Макдермотт сидел в кресле и смотрел в сторону, словно Кори тут не было. В незанавешенное окно зигзагом влетела муха, описала несколько кругов вокруг чернильницы на письменном столе, в конце концов села на столешницу и принялась лапками потирать усики. Макдермотт пялился на муху, но та не улетала и, казалось, всем своим видом говорила: «Не трогай меня, и я тебя не трону!»
Однако присутствие мухи было вызовом сержанту: его глаза мстительно сощурились, а рука стала очень медленно подбираться к насекомому. Муха, как водится, заняла выжидательную позицию. Замерла на месте. Рука Макдермотта поймала ее, но не раздавила, просто зажав в пространстве между согнутыми пальцами и ладонью. Макдермотт поднял руку и принялся вглядываться в промежуток между пальцами. Потом сказал мухе вслух:
— Сегодня это будет тебе уроком. Свободна!
Он разжал кулак, и муха вылетела. Теперь она помудрела, узнала правду жизни и поняла, что в этом мире, если становишься свидетелем происходящего, непременно становишься его участником.
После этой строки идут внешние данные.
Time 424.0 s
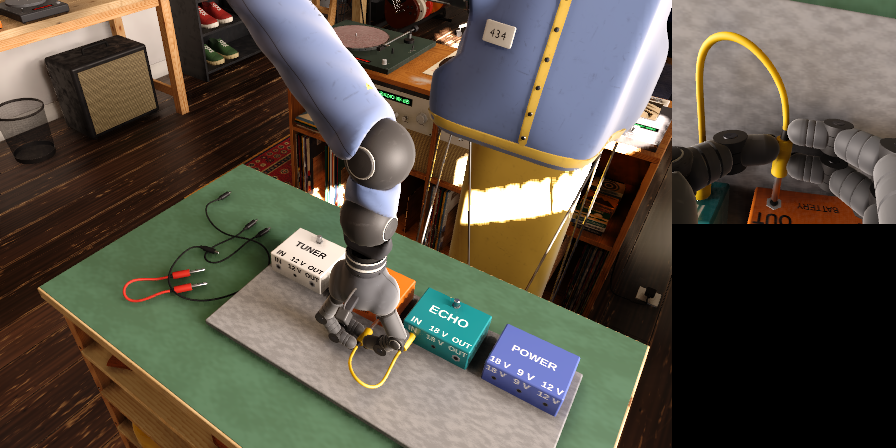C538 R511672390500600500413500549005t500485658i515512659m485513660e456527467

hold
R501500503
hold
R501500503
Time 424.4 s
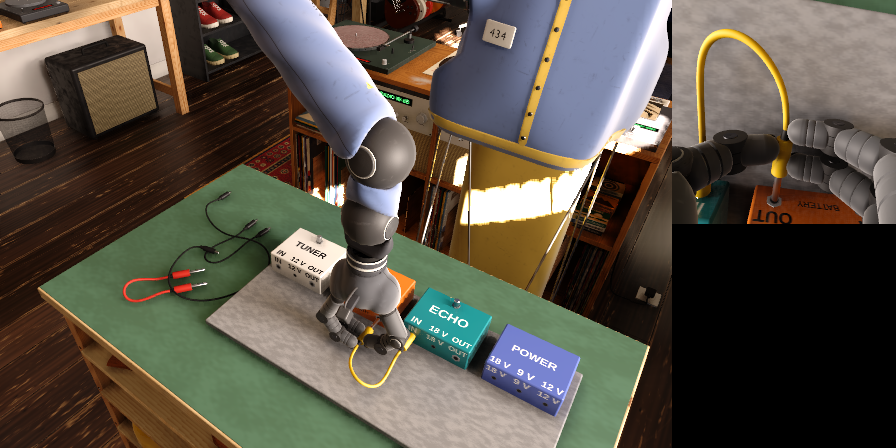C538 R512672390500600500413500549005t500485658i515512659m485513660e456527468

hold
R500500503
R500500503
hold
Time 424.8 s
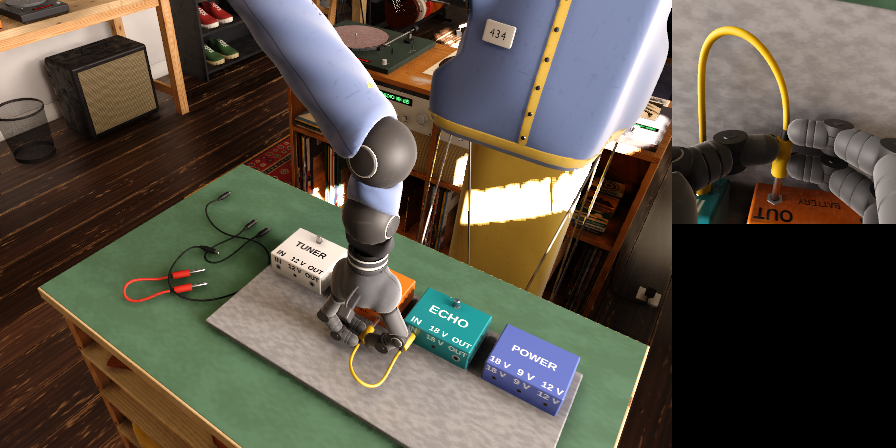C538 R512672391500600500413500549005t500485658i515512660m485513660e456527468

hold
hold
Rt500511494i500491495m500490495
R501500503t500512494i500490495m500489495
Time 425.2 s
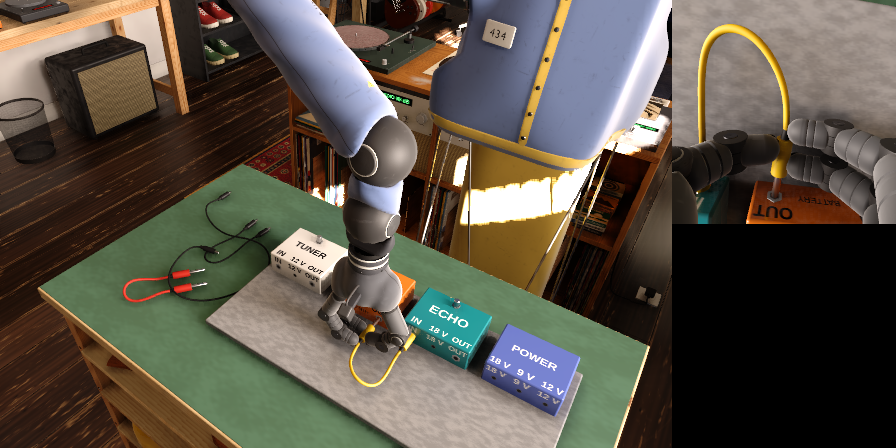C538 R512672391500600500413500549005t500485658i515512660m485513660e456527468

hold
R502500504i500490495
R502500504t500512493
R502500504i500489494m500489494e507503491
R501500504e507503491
Муха поднялась к потолку, увидела, что там нет выхода, стала снижаться кругами, потом обнаружила окно и вылетела. Кори встал.
— Сиди! — сказал Макдермотт.
Кори остался стоять.
— Послушайте, если вы намерены убивать время, делайте это без меня. Сейчас половина четвертого утра, и мне чертовски хочется спать.
— Садись, — повторил Макдермотт. — Это официальное дело.
— Тогда приступайте, — посоветовал ему Кори. — Нечего со мной играть.
Он снова уселся. Макдермотт потянулся за стопкой рапортов, взял один сверху, пробежал его глазами, а потом сказал:
— Тут сообщается, что ты был прикреплен к тридцать седьмому участку в качестве детектива. И что тебя уволили из полиции за то, что ты брал взятки. Это верно?
— Верно, — подтвердил Кори.
Макдермотт положил листок на место:
— Расскажи мне об этом поподробнее.
— Еще чего!
— Строишь из себя крутого? — усмехнулся Макдермотт.
— Вовсе нет, — ухмыльнулся в ответ Кори.
Опять на несколько минут воцарилось молчание.
— Что тебя беспокоит, Брэдфорд? — спросил наконец Макдермотт.
— Ровным счетом ничего, — снова ухмыльнулся Кори.
Макдермотт вздохнул и посмотрел в потолок. Потом болезненно нахмурился и сказал:
— Я просто пытаюсь связать концы с концами. Только и всего. — Он взглянул на Кори: — Давай же, покажи свой расклад.
— Я не открываю своих карт, — ответил Кори с усмешкой. — Если хотите проверить мое дело, то все документы есть в городском архиве. Можете начать со свидетельства о рождении.
— Я это уже сделал, — заявил Макдермотт.
Что-то в его тоне заставило Кори внутренне напрячься. Макдермотт, кажется, почувствовал это, его глаза немного сощурились, и он произнес:
— Тебе тридцать четыре года. Ты родился в этом городе.
— И что из того?
Но Макдермотт продолжал:
— Твою мать звали Этель. Она умерла, когда тебе было семь.
— И что дальше?
— Твоего отца звали Мэтью. Он умер до твоего рождения. Он был полицейским.
Кори несколько раз моргнул и слегка поморщился — резкая боль пронзила бедро где-то у паха. Это длилось лишь один миг, боль исчезла прежде, чем Кори успел сообразить, что к чему. Но на мгновение глаза его зажмурились, губы сжались и болезненно искривились.